In a prior study, researchers proposed the neuroimmune network hypothesis to explain how mental and physical health problems across the lifespan may develop in relation to severe and chronic stress exposure in childhood. According to the hypothesis, early-life stress initiates a positive feedback loop between peripheral inflammatory cells and networked brain regions associated with reward and threat processing.
To test this hypothesis, Miller and colleagues analyzed data of 207 urban children from diverse socioeconomic backgrounds. The children had a mean age of 13.9 years and 63% were girls, 33% were Black and 30% were Hispanic. The researchers focused on poverty as a stressor. They drew participants’ fasting blood to quantify five inflammatory biomarkers, which were C-reactive protein, tumor necrosis factor-a and interleukins-6, -8 and -10, and they averaged results to form a composite score. Miller and colleagues’ measured participants’ amygdala responsivity to angry facial expressions, as well as their ventral striatum responsivity to monetary rewards, using two functional MRI tasks.

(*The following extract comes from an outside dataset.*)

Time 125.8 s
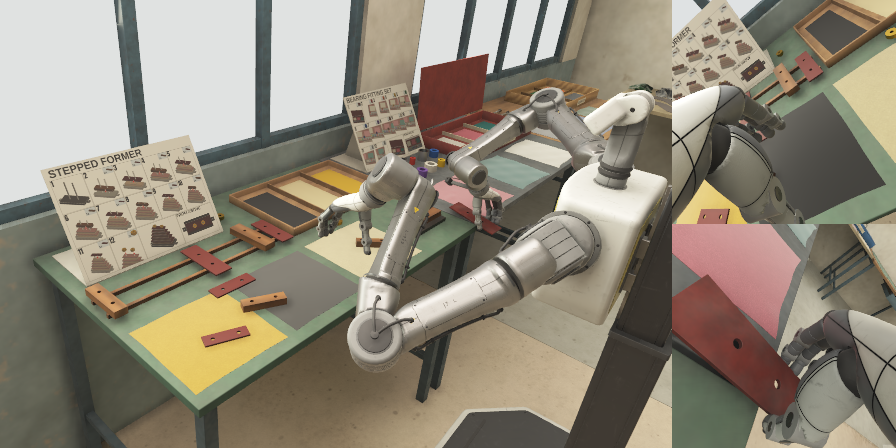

Results showed a statistical interaction between poverty status and neural responsivity that predicted inflammation. Children living in poverty exhibited a positive association between amygdala threat responsivity and inflammation, as well as with ventral striatum responsivity and reward. These brain-immune associations weakened as children’s socioeconomic conditions improved. Results of sensitivity analyses revealed these patterns were robust to alternative measure of socioeconomic status. Further, they were independent of age, racial and ethnic identity, sex and pubertal status. The researchers noted that the associations were condition specific, since they observed no interactions for amygdala responsivity to neutral faces, nor did they observe striatal responsivity to monetary losses.
“As the neuroimmune network hypothesis suggests, these neural and behavioral changes might, in turn, initiate a positive feedback loop that worsens psychiatric symptoms and extends them into other realms,” Miller and colleagues wrote. “Of course, longitudinal studies are needed to evaluate this scenario’s validity, but in the meantime, it provides a framework for conceptualizing how vulnerability arises. In the long term, this work could facilitate a next generation of interventions that improve psychiatric outcomes by targeting brain-to-immune and/or immune-to-brain signaling.”